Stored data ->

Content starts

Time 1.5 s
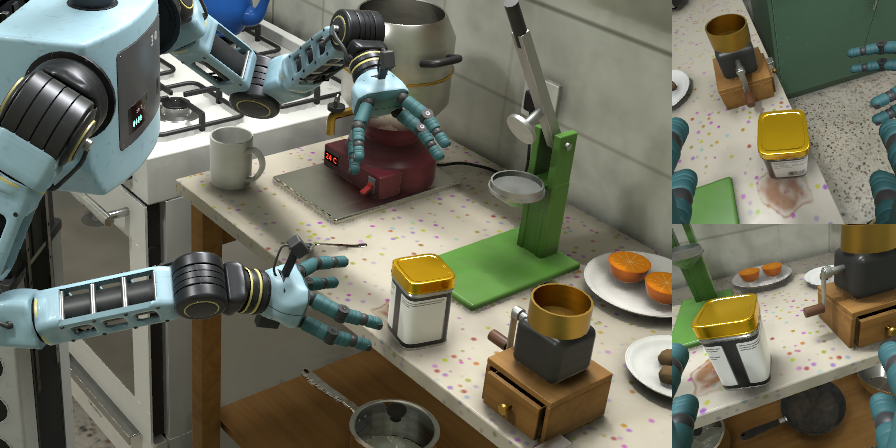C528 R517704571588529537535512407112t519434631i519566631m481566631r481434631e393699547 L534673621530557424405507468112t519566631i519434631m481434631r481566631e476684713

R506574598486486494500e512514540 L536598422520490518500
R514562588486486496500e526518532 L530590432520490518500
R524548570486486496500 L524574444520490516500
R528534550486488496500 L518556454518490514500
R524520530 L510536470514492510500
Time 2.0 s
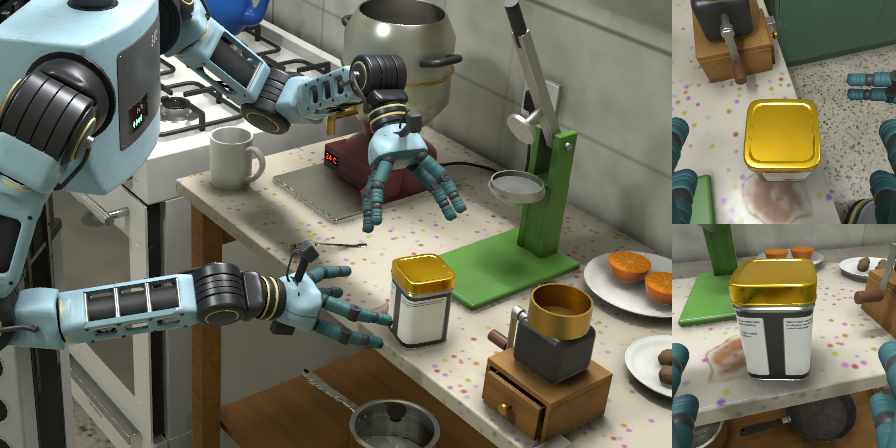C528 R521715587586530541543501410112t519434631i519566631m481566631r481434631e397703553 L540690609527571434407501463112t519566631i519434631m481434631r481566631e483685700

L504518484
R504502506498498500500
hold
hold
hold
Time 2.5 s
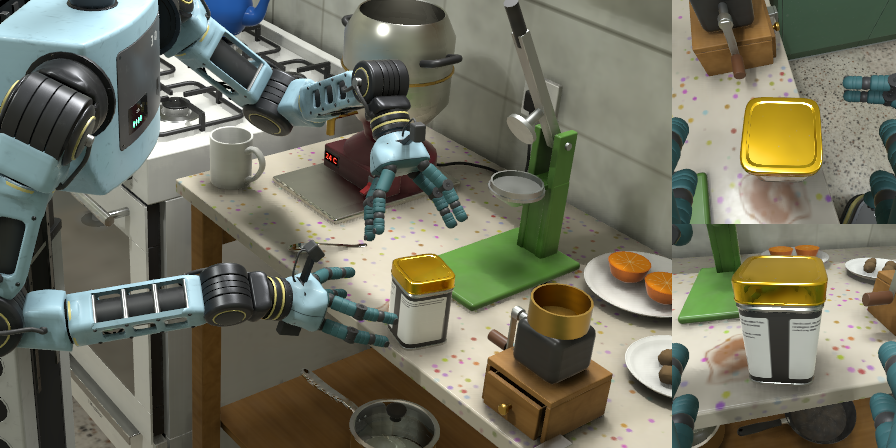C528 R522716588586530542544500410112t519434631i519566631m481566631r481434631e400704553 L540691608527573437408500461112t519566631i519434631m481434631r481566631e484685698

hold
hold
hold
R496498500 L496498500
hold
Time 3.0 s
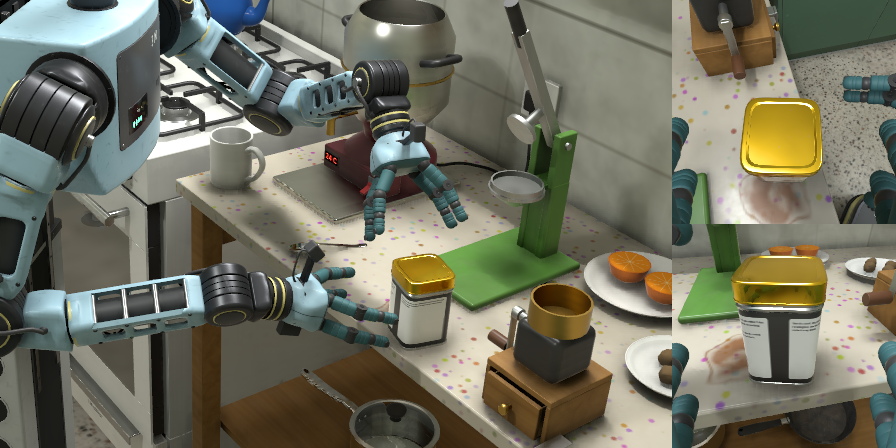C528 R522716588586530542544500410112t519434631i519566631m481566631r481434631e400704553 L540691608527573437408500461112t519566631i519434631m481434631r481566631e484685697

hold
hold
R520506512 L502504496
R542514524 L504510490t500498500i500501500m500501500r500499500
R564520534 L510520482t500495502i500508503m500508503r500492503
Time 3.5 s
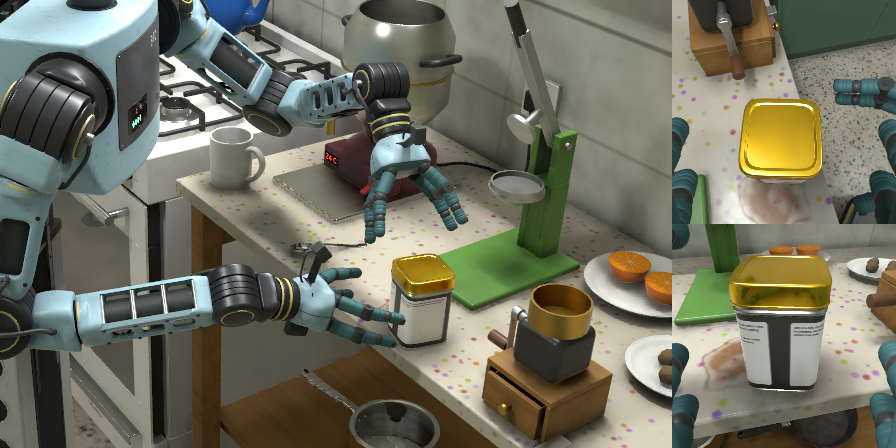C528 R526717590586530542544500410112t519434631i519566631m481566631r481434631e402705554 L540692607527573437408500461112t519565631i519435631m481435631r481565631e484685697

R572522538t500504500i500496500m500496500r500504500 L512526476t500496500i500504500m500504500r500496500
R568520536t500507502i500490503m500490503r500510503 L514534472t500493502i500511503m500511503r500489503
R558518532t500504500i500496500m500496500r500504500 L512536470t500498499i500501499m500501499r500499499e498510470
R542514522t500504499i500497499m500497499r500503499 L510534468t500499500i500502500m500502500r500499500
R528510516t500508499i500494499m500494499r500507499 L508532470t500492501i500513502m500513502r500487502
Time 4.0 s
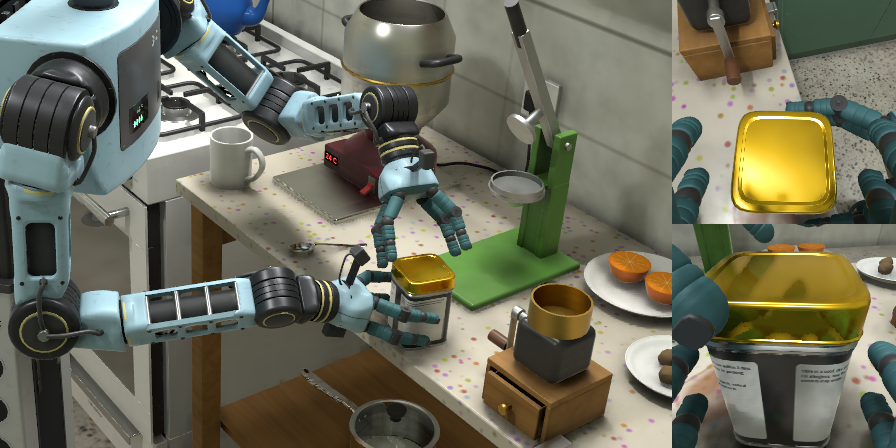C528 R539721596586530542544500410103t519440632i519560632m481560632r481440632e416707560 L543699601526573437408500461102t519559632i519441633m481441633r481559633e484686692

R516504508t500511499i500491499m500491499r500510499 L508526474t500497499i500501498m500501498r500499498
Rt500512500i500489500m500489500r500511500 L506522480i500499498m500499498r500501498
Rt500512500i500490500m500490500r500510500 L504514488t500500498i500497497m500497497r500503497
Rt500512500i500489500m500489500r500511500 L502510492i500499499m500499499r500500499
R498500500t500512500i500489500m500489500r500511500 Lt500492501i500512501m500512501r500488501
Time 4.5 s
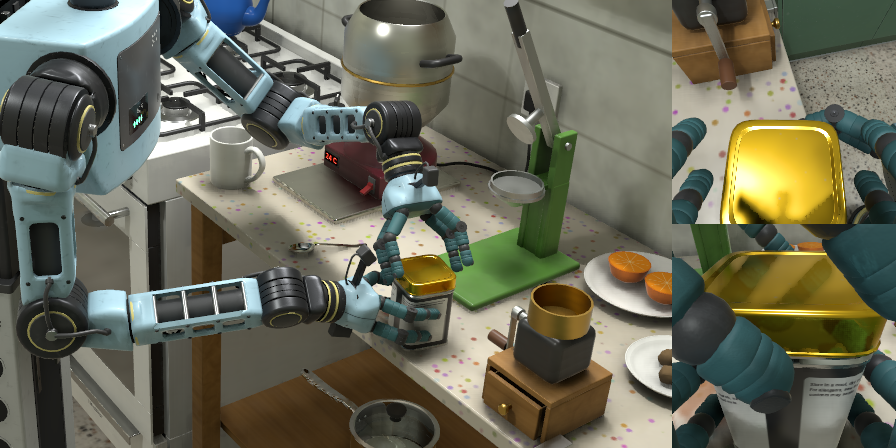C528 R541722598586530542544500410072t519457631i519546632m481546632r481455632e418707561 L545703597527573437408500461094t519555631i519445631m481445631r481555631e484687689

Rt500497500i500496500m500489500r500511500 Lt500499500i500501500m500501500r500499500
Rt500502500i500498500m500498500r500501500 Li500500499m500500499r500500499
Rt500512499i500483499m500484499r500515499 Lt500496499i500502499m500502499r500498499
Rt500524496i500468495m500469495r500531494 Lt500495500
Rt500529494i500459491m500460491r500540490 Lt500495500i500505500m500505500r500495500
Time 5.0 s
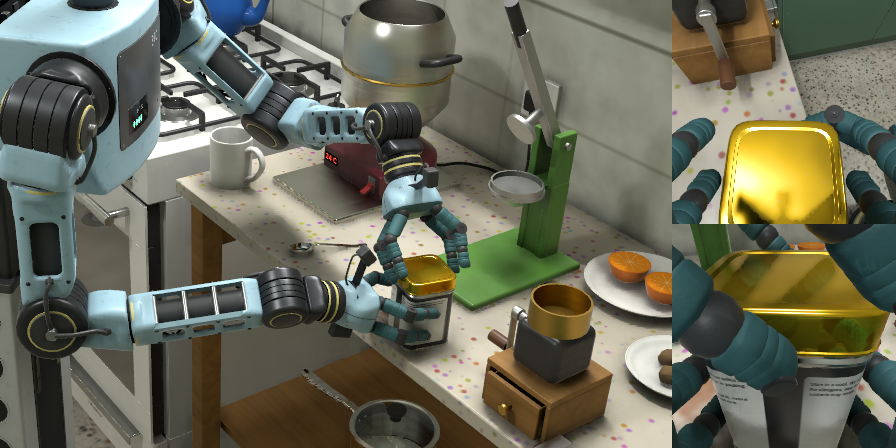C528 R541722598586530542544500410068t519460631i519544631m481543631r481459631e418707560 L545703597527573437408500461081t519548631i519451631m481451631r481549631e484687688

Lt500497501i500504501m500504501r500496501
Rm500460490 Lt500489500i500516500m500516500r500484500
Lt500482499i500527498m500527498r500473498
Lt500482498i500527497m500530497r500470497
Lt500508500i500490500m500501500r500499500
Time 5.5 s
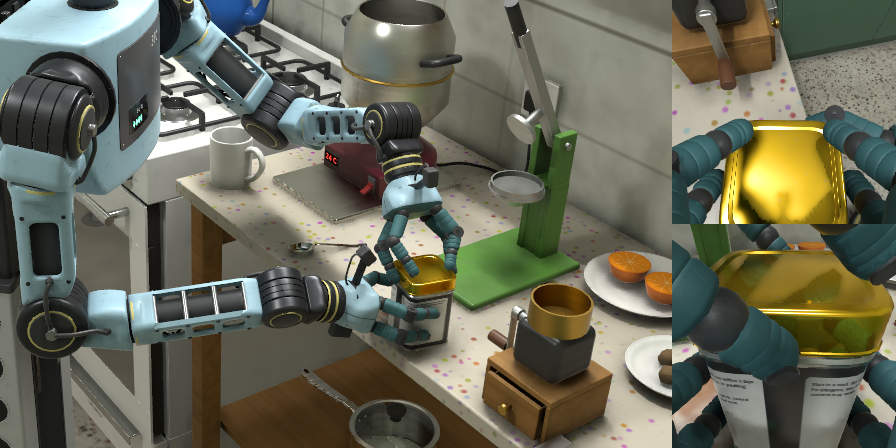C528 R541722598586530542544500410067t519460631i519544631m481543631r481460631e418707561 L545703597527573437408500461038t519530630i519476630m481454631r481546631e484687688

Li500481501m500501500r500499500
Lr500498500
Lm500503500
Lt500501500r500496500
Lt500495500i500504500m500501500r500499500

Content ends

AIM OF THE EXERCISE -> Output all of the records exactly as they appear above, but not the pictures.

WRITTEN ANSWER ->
Time 1.5 s
C528 R517704571588529537535512407112t519434631i519566631m481566631r481434631e393699547 L534673621530557424405507468112t519566631i519434631m481434631r481566631e476684713

R506574598486486494500e512514540 L536598422520490518500
R514562588486486496500e526518532 L530590432520490518500
R524548570486486496500 L524574444520490516500
R528534550486488496500 L518556454518490514500
R524520530 L510536470514492510500
Time 2.0 s
C528 R521715587586530541543501410112t519434631i519566631m481566631r481434631e397703553 L540690609527571434407501463112t519566631i519434631m481434631r481566631e483685700

L504518484
R504502506498498500500
hold
hold
hold
Time 2.5 s
C528 R522716588586530542544500410112t519434631i519566631m481566631r481434631e400704553 L540691608527573437408500461112t519566631i519434631m481434631r481566631e484685698

hold
hold
hold
R496498500 L496498500
hold
Time 3.0 s
C528 R522716588586530542544500410112t519434631i519566631m481566631r481434631e400704553 L540691608527573437408500461112t519566631i519434631m481434631r481566631e484685697

hold
hold
R520506512 L502504496
R542514524 L504510490t500498500i500501500m500501500r500499500
R564520534 L510520482t500495502i500508503m500508503r500492503
Time 3.5 s
C528 R526717590586530542544500410112t519434631i519566631m481566631r481434631e402705554 L540692607527573437408500461112t519565631i519435631m481435631r481565631e484685697

R572522538t500504500i500496500m500496500r500504500 L512526476t500496500i500504500m500504500r500496500
R568520536t500507502i500490503m500490503r500510503 L514534472t500493502i500511503m500511503r500489503
R558518532t500504500i500496500m500496500r500504500 L512536470t500498499i500501499m500501499r500499499e498510470
R542514522t500504499i500497499m500497499r500503499 L510534468t500499500i500502500m500502500r500499500
R528510516t500508499i500494499m500494499r500507499 L508532470t500492501i500513502m500513502r500487502
Time 4.0 s
C528 R539721596586530542544500410103t519440632i519560632m481560632r481440632e416707560 L543699601526573437408500461102t519559632i519441633m481441633r481559633e484686692

R516504508t500511499i500491499m500491499r500510499 L508526474t500497499i500501498m500501498r500499498
Rt500512500i500489500m500489500r500511500 L506522480i500499498m500499498r500501498
Rt500512500i500490500m500490500r500510500 L504514488t500500498i500497497m500497497r500503497
Rt500512500i500489500m500489500r500511500 L502510492i500499499m500499499r500500499
R498500500t500512500i500489500m500489500r500511500 Lt500492501i500512501m500512501r500488501
Time 4.5 s
C528 R541722598586530542544500410072t519457631i519546632m481546632r481455632e418707561 L545703597527573437408500461094t519555631i519445631m481445631r481555631e484687689

Rt500497500i500496500m500489500r500511500 Lt500499500i500501500m500501500r500499500
Rt500502500i500498500m500498500r500501500 Li500500499m500500499r500500499
Rt500512499i500483499m500484499r500515499 Lt500496499i500502499m500502499r500498499
Rt500524496i500468495m500469495r500531494 Lt500495500
Rt500529494i500459491m500460491r500540490 Lt500495500i500505500m500505500r500495500
Time 5.0 s
C528 R541722598586530542544500410068t519460631i519544631m481543631r481459631e418707560 L545703597527573437408500461081t519548631i519451631m481451631r481549631e484687688

Lt500497501i500504501m500504501r500496501
Rm500460490 Lt500489500i500516500m500516500r500484500
Lt500482499i500527498m500527498r500473498
Lt500482498i500527497m500530497r500470497
Lt500508500i500490500m500501500r500499500
Time 5.5 s
C528 R541722598586530542544500410067t519460631i519544631m481543631r481460631e418707561 L545703597527573437408500461038t519530630i519476630m481454631r481546631e484687688

Li500481501m500501500r500499500
Lr500498500
Lm500503500
Lt500501500r500496500
Lt500495500i500504500m500501500r500499500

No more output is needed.